Chapter 4: Treatment Settings in Mental Health Care
Loading audio…
ⓘ This audio and summary are simplified educational interpretations and are not a substitute for the original text.
Treatment Settings in Mental Health Care meticulously outlines the complex landscape of psychiatric treatment settings, starting by addressing the unique challenges individuals face when seeking mental health care, often rooted in societal stigma, concealment, and the inherent difficulty of diagnosis based on symptoms rather than objective measures, or even the cognitive impairment (like anosognosia or apathy) caused by the illness itself. Treatment modalities are organized along a continuum of psychiatric-mental healthcare, emphasizing movement toward the least restrictive environment possible for necessary care.
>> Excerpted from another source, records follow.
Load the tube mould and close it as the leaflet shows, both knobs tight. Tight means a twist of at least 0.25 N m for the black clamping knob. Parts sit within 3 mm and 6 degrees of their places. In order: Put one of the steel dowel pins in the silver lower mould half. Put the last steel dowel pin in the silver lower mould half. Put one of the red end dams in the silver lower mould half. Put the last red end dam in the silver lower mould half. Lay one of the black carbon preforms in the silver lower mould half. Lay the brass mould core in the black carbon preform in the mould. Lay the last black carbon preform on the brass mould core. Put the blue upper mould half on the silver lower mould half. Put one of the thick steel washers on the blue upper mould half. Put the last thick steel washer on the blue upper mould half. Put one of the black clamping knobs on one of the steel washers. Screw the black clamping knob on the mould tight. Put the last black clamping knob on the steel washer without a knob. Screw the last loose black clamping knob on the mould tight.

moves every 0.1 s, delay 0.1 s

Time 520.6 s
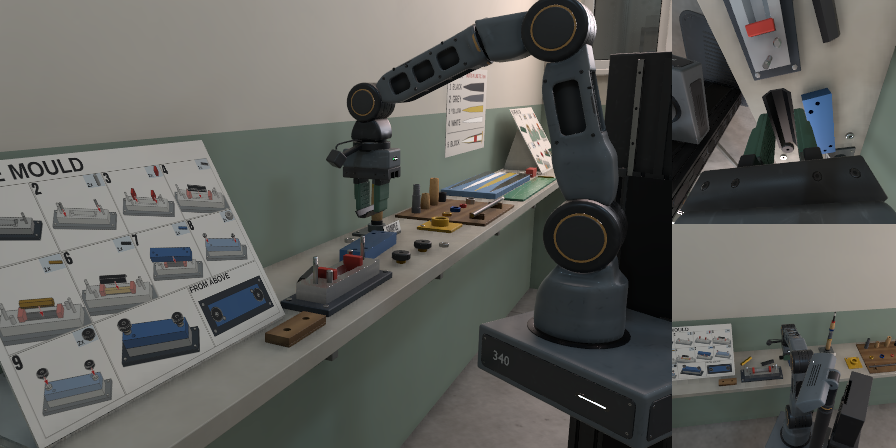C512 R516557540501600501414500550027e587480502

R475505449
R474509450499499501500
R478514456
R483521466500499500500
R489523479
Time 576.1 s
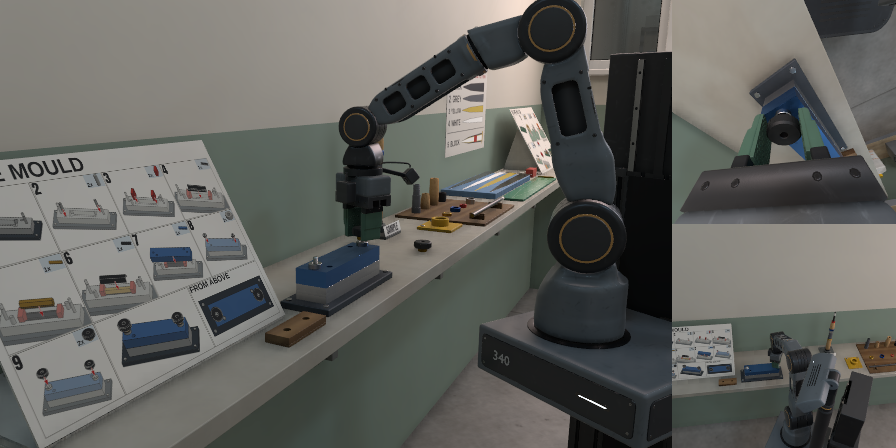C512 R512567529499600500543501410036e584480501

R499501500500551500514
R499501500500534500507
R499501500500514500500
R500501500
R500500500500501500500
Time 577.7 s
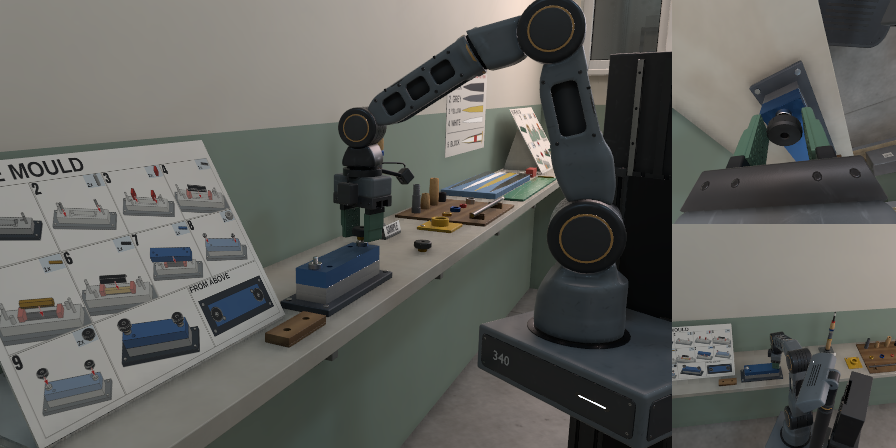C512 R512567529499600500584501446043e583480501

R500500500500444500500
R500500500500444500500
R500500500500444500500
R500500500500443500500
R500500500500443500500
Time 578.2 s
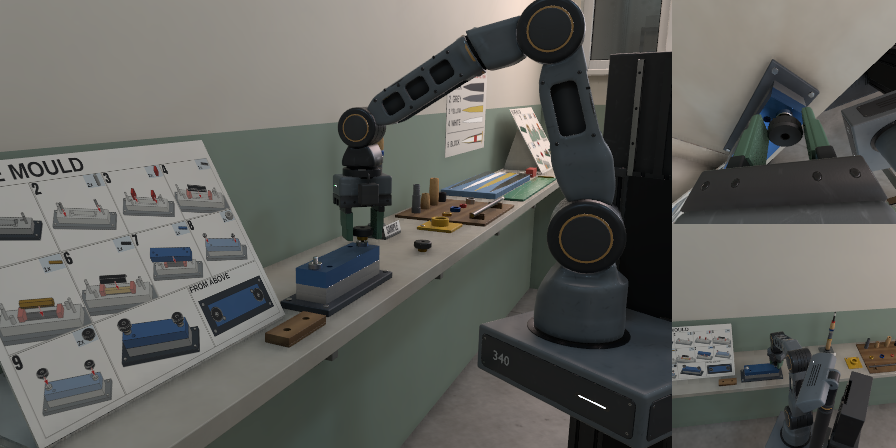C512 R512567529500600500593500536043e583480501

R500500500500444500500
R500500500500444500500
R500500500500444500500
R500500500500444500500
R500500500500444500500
The historical evolution of care is traced from pre-Civil War asylums to the modern community-based system, spurred by legislation and landmark decisions like Olmstead. Outpatient care is presented first, including initial contact through primary care providers, referral to specialized psychiatric care providers, and key integrated models like the Patient-Centered Medical Home (PCMH). Community-based services span Community Mental Health Centers (CMHCs), Psychiatric Home Care for homebound patients, and intensive case management models like Assertive Community Treatment (ACT) for hard-to-engage individuals with persistent symptoms. Intermediate options like Partial Hospitalization Programs (PHPs) and Intensive Outpatient Programs (IOPs) provide structured support, with recent technological advancements introducing telepsychiatry as a flexible delivery method. When symptoms are acute, Emergency Care provides triage and stabilization. The most acute settings involve inpatient care, typically reserved for those who are suicidal, homicidal, or extremely disabled, and found in crisis stabilization units, general hospitals, private hospitals, and state hospitals (often handling forensic patients). Core to acute care is maintaining the patient's rights, establishing a therapeutic milieu (the safe, structured environment that promotes healing), and managing the multidisciplinary treatment team. The text details the public health model of prevention (primary, secondary, tertiary) aimed at reducing the effects of disorders, and underscores the critical, holistic role of the psychiatric-mental health nurse across all settings, focusing on comprehensive assessment, safety, medication management, and promoting recovery and self-advocacy.